Sì perchè ora l’alieno minaccioso è proprio quel batterio che è diventato resistente ai farmaci e che incombe sulla società ultramoderna e tecnologica per un ritorno al passato, ai tempi prima di Fleming, quando morire per una comune infezione era normale e comune.
Allora il futuro prossimo riavvolgerà il filo del passato, non quello glorioso dei libri di storia, ma quello realistico delle pestilenze, delle epidemie e di banalissime infezioni simili a quelle derivanti dal parto o da una faringite, per le quali allora scampare alla morte diventava un miracolo inatteso.
Quei batteri ‘alieni‘ dunque hanno vari nomi, stanno diventando numerosi, soprattutto nell’ambito ospedaliero della terapia intensiva.
Si chiamano ‘Staphilococco aureo‘ meticillino resistente, ‘Klebsiella pneumoniae‘ responsabile di polmoniti, ‘Escherichia coli‘, o quei batteri caratterizzati dalle cosiddette “New Delhi metallo beta-lattamasi”, un enzima che li rende resistenti a un ampio spettro di antibiotici beta-lattamici.
Le CdC americane (Centri per il Controllo e la prevenzione delle malattie), infatti, hanno lanciato l’allarme per una impennata sino al raddoppio dei casi di infezioni con i batteri del tipo CREs, come il New Delhi, appunto.
La sigla CREs raccoglie gli “enterobatteri resistenti agli antibiotici detti carbapenemici”.
Le cause sono ormai stranote.
Da un lato la ricerca antibiotica è lunga, in media 10 anni, con qualche centinaio di milioni di investimento per principi attivi destinati a terapie acute e non croniche, dunque di breve durata, a fronte di sperimentazioni in settori più redditizi come quelli tumorali o delle patologie croniche, senza tener minimamente conto che è il terreno delle infezioni quello che rende più inefficaci i trattamenti specifici.

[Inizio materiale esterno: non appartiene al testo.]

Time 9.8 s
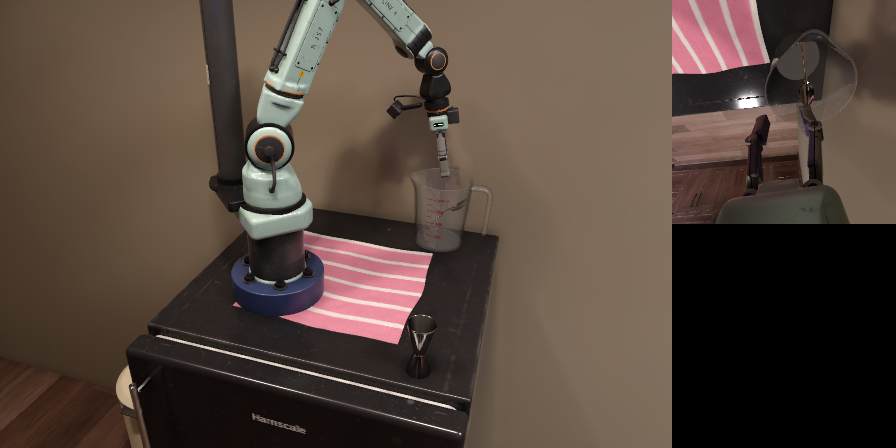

Dall’altro, l’uso improprio o inutile che la popolazione ha inflitto per anni: la diffusione negli allevamenti animali come pratica preventiva, ma anche per una più rapida crescita oppure quel maldestro tentativo di uccidere una mosca con un ‘cannone‘, ovvero usare l’antibiotico per modeste patologie per le quali basterebbe un antinfiammatorio, così come non rispettare i tempi della terapia o un eccesso di utilizzo in via preventiva.
Del resto il problema non si è presentato tutto insieme, ma le prime avvisaglie si erano già manifestate nei lontani anni ’50, quando per l’infante penicillina e l’eritromicina si annotarono le prime forme di resistenza.
E da allora il processo non si è certo fermato e i batteri, per i quali forse i ‘microbi‘ siamo noi, si sono ingegnati a modificare la loro parete cellulare per renderla inattacabile dai farmaci.
Se no come farebbero a popolare il pianeta da, sembra, 3,5 miliardi di anni a fronte di qualche decina di migliaia dell’uomo!
L’obiettivo, lanciato dalle organizzazioni sanitarie internazionali, di avere 10 nuovi principi per il 2020 sembra irraggiungibile mentre il numero di quelli ormai inefficaci è salito da 60 a 90.
Oggi è l’Italia che ha il poco invidiabile primato in Europa di un eccesso di uso di antibiotici con relativo primato di resistenza.
Walter Ricciardi, Direttore dell’Istituto di Igiene dell’Università Cattolica di Roma, ritiene «necessaria un’alleanza mondiale che coinvolga anche le aziende farmaceutiche, che al momento non investono più in ricerca e sviluppo nell’area degli antibiotici», ma ha molti dubbi per quanto riguarda il nostro paese: «A livello globale “allarmi” come quello lanciato dai Cdc possono generare un movimento positivo per affrontare la questione e per trovare il giusto equilibrio tra fondi pubblici e privati. In Italia, purtroppo, la situazione è diversa» sottolinea.
«Il problema delle infezioni ospedaliere non è nuovo ma non si riesce a far niente per affrontarlo nella maniera giusta. E l’attuale situazione politica paralizzata di sicuro non aiuta» conclude Ricciardi.